From the commit log, a discussion thread link is pasted. In that discussion
thread, Adrian told the fix is for a system with already broken BIOS, and
Joerg suggested two options. Finally option 2) is taken. Maybe option 1)
should be the right approach?
1) Bail out and disable the IOMMU as the BIOS screwed up
2) Treat per-device exclusion ranges just as r/w unity-mapped
regions.
https://lists.linuxfoundation.org/pipermail/iommu/2019-November/040117.html
Signed-off-by: Baoquan He <[email protected]>
---
drivers/iommu/amd/init.c | 21 +++++++++++++--------
1 file changed, 13 insertions(+), 8 deletions(-)
diff --git a/drivers/iommu/amd/init.c b/drivers/iommu/amd/init.c
index 9aa1eae26634..bbe7ceae5949 100644
--- a/drivers/iommu/amd/init.c
+++ b/drivers/iommu/amd/init.c
@@ -1109,17 +1109,22 @@ static int __init add_early_maps(void)
*/
static void __init set_device_exclusion_range(u16 devid, struct ivmd_header *m)
{
+ struct amd_iommu *iommu = amd_iommu_rlookup_table[devid];
+
if (!(m->flags & IVMD_FLAG_EXCL_RANGE))
return;
- /*
- * Treat per-device exclusion ranges as r/w unity-mapped regions
- * since some buggy BIOSes might lead to the overwritten exclusion
- * range (exclusion_start and exclusion_length members).
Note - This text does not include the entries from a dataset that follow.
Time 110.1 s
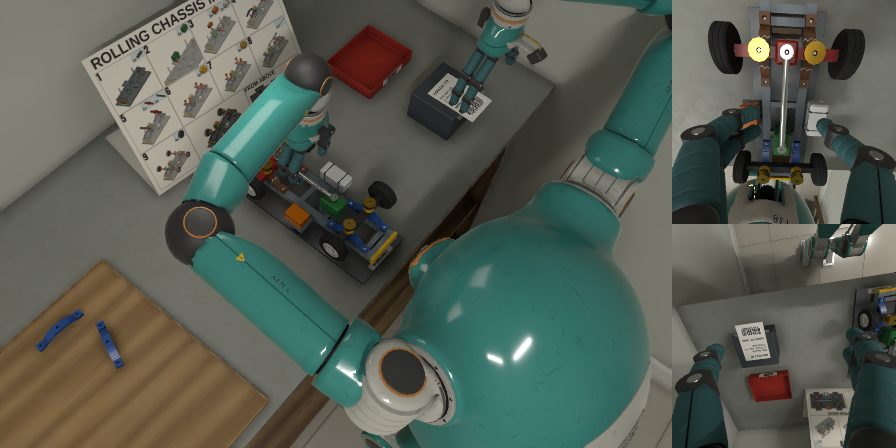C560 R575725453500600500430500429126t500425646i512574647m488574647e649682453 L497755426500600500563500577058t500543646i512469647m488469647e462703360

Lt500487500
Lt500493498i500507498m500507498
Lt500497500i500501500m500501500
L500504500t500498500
This
- * happens when there are multiple exclusion ranges (IVMD entries)
- * defined in ACPI table.
- */
- m->flags = (IVMD_FLAG_IW | IVMD_FLAG_IR | IVMD_FLAG_UNITY_MAP);
+ if (iommu) {
+ /*
+ * We only can configure exclusion ranges per IOMMU, not
+ * per device. But we can enable the exclusion range per
+ * device. This is done here
+ */
+ set_dev_entry_bit(devid, DEV_ENTRY_EX);
+ iommu->exclusion_start = m->range_start;
+ iommu->exclusion_length = m->range_length;
+ }
+
}
/*
--
2.17.2
Forgot CC-ing Jerry, add him.
On 09/23/20 at 10:26am, Baoquan He wrote:
> A regression failure of kdump kernel boot was reported on a HPE system.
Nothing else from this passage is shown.